1780s. (Isaac Granger Jefferson). "My Old Master was neat a hand as ever you see to make keys and locks and small chains, iron and brass. He kept all kind of blacksmith and carpenter tools in a great case with shelves to it in his library ... been up thar a thousand times; used to car coal up thar. Old Master had a couple of small bellowses up thar."[1]

1786 March 3. (Jefferson to Rayneval). "... Vergennes having been pleased to say he would give orders at Calais for the admission of certain articles which I wish to bring with me from England ... as follows. ... 2. A box containing small tools for wooden and iron work, for my own amusement."[2]

1786 April 4. "Pd. Robinson for a chest of tools £11-3."[3]

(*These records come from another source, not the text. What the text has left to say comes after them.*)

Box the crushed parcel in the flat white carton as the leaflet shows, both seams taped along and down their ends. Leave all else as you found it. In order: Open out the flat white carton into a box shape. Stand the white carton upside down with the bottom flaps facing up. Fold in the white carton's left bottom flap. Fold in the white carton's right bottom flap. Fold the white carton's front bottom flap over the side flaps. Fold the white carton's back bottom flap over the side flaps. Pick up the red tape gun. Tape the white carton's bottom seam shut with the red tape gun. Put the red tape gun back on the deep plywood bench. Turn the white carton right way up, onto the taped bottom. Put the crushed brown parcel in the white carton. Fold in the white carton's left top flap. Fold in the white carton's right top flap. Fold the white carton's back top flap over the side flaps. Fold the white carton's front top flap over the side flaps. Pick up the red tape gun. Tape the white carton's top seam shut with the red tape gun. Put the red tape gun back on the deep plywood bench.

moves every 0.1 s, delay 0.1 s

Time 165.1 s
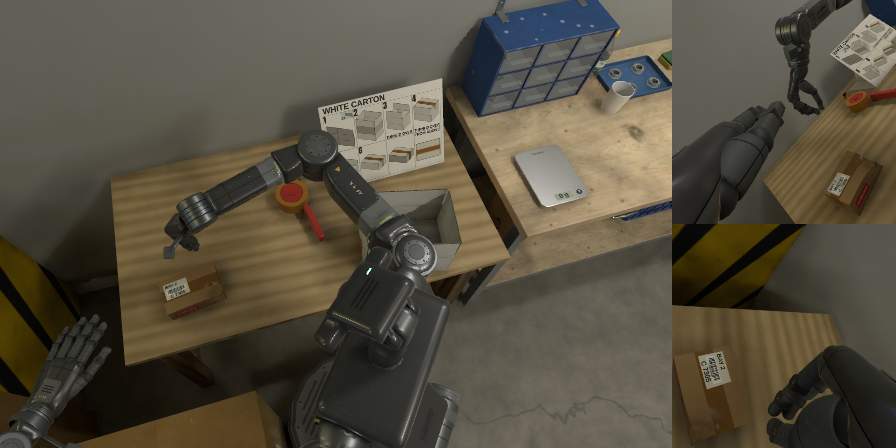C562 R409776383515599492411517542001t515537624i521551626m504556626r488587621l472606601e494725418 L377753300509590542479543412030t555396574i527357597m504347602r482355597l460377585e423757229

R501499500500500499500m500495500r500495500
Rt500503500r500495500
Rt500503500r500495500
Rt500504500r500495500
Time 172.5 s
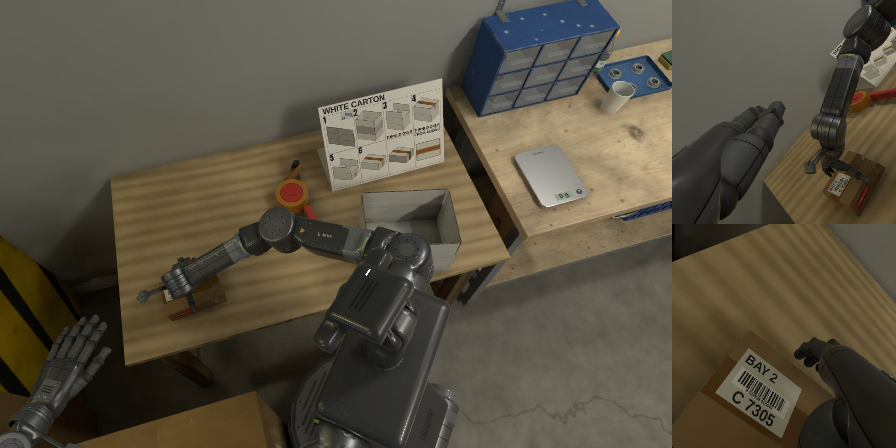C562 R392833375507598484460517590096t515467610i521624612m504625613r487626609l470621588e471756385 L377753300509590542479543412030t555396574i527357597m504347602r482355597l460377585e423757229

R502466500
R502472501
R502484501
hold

1790 July 17. (Grevin's invoice). A leather pouch of iron tools (Crate 40) and a box containing tools (Crate 43) were part of Jefferson's furniture packed for shipment from France.[4]

1798 December 20. (Jefferson to Thomas Mann Randolph). "should mr Madison send for my diamond it is in the upper part of the tool chest, in the cell adjacent to the lock of the box."[5]

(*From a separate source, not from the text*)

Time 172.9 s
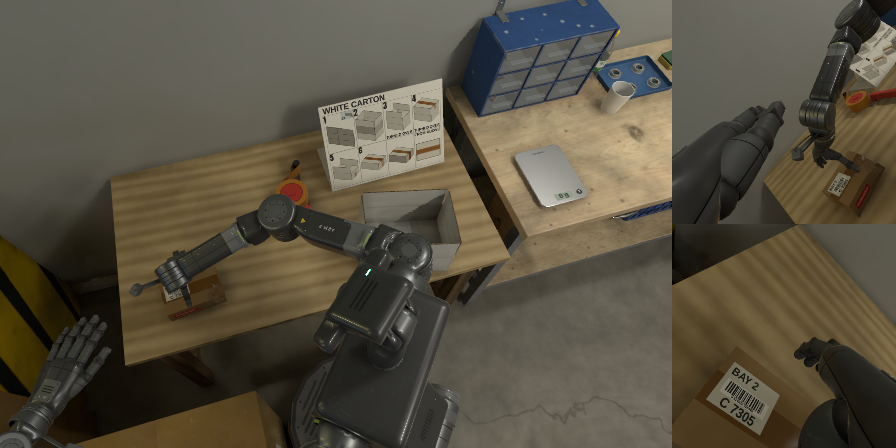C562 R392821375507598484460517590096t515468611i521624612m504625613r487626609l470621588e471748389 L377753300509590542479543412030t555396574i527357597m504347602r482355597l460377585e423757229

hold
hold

1801-1809. (Margaret Bayard Smith). "The apartment in which he took most interest was his cabinet; this he had arranged according to his own taste and convenience. It was a spacious room. In the centre was a long table, with drawers on each side, in which were deposited not only articles appropriate to the place, but a set of carpenter's tools in one and small garden implements in another from the use of which he derived much amusement."[6]

1806-1822. (Edmund Bacon). "He was nearly always busy upon some plan or model .... Mr. Jefferson was the most industrious person I ever saw in my life .... At all other times he was either reading, writing, talking, working upon some model, or doing something else."[7]

1809 August. (Margaret Bayard Smith). "In one of the rooms [the Library], we remarked a carpenter's workbench, with a vast assortment of tools of every kind and description. This, as being characteristic, is worthy of notice; the fabrication with his own hands of curious implements and models, being a favourite amusement."[8]

After 1826. Cornelia Randolph's floor plan of Monticello, drawn after Jefferson's death, includes no. 27, a large "Work Bench," in the South Piazza.[9]

1830 February. (Anne Royall). "[T]here were besides these [Entrance HallParlorDining RoomTea Room], four rooms on the lower floor, two on the right and two on the left, those on the right were quite small to those on the left: one was the room in which Mr. Jefferson worked, which it appeared he did, from the appearance of the room, the impliments for working in wood, squares, &c. lying about the room, – the one next to it, was Mr. Jefferson's chamber in which he died."[10]

References

  1. ^ Bear, Jefferson at Monticello, 18.
  2. ^ PTJ, 9:313. Transcription available at Founders Online.
  3. ^ MB, 1:618. Transcription available at Founders Online.
  4. ^ Grevin packing list, July 17, 1790, William Short Papers, Library of Congress. See also the editorial note following Short to Jefferson, November 7, 1790, in PTJ, 18:36-37n. Editorial note available at Founders Online.
  5. ^ PTJ, 30:604. Transcription available at Founders Online.
  6. ^ Smith, First Forty Years385.
  7. ^ Bear, Jefferson at Monticello, 73, 84.
  8. ^ Margaret Bayard Smith, A Winter in Washington (New York: Bliss and White, 1824), 3:227.
  9. ^ Cornelia Jefferson Randolph, Drawing N-563, "Monticello. Two sketches of plan showing location of furnishings and works of art," post July 4, 1826, Jefferson, Randolph and Trist Family Papers [manuscript] 1791-1874, #5385-ac, Special Collections, University of Virginia Library.
  10. ^ Anne Newport Royall, Mrs. Royall's Southern Tour: Or, Second Series of the Black Book (Washington: 1830-31), 89, quoted in Peterson, Visitors, 117-18.